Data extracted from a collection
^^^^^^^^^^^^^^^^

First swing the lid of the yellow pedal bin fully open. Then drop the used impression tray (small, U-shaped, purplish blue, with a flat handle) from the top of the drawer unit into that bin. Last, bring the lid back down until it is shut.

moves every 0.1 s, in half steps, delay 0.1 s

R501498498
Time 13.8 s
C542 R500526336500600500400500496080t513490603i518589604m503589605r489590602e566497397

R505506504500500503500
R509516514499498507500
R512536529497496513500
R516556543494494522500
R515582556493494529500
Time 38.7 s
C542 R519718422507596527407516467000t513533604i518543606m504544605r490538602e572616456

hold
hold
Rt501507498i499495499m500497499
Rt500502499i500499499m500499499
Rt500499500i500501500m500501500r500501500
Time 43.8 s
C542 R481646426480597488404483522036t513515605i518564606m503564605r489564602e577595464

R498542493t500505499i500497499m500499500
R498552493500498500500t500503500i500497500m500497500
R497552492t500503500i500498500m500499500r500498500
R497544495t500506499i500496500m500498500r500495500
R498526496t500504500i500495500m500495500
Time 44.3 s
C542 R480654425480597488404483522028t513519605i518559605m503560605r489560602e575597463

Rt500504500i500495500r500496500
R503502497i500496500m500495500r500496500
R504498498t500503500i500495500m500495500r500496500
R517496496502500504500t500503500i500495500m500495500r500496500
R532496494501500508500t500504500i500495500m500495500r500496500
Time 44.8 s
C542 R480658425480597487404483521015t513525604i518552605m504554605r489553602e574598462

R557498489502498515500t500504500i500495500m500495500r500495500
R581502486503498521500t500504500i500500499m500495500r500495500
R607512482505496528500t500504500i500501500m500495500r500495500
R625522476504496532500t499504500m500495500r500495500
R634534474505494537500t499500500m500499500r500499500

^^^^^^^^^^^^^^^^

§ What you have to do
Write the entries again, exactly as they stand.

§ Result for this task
First swing the lid of the yellow pedal bin fully open. Then drop the used impression tray (small, U-shaped, purplish blue, with a flat handle) from the top of the drawer unit into that bin. Last, bring the lid back down until it is shut.

moves every 0.1 s, in half steps, delay 0.1 s

R501498498
Time 13.8 s
C542 R500526336500600500400500496080t513490603i518589604m503589605r489590602e566497397

R505506504500500503500
R509516514499498507500
R512536529497496513500
R516556543494494522500
R515582556493494529500
Time 38.7 s
C542 R519718422507596527407516467000t513533604i518543606m504544605r490538602e572616456

hold
hold
Rt501507498i499495499m500497499
Rt500502499i500499499m500499499
Rt500499500i500501500m500501500r500501500
Time 43.8 s
C542 R481646426480597488404483522036t513515605i518564606m503564605r489564602e577595464

R498542493t500505499i500497499m500499500
R498552493500498500500t500503500i500497500m500497500
R497552492t500503500i500498500m500499500r500498500
R497544495t500506499i500496500m500498500r500495500
R498526496t500504500i500495500m500495500
Time 44.3 s
C542 R480654425480597488404483522028t513519605i518559605m503560605r489560602e575597463

Rt500504500i500495500r500496500
R503502497i500496500m500495500r500496500
R504498498t500503500i500495500m500495500r500496500
R517496496502500504500t500503500i500495500m500495500r500496500
R532496494501500508500t500504500i500495500m500495500r500496500
Time 44.8 s
C542 R480658425480597487404483521015t513525604i518552605m504554605r489553602e574598462

R557498489502498515500t500504500i500495500m500495500r500495500
R581502486503498521500t500504500i500500499m500495500r500495500
R607512482505496528500t500504500i500501500m500495500r500495500
R625522476504496532500t499504500m500495500r500495500
R634534474505494537500t499500500m500499500r500499500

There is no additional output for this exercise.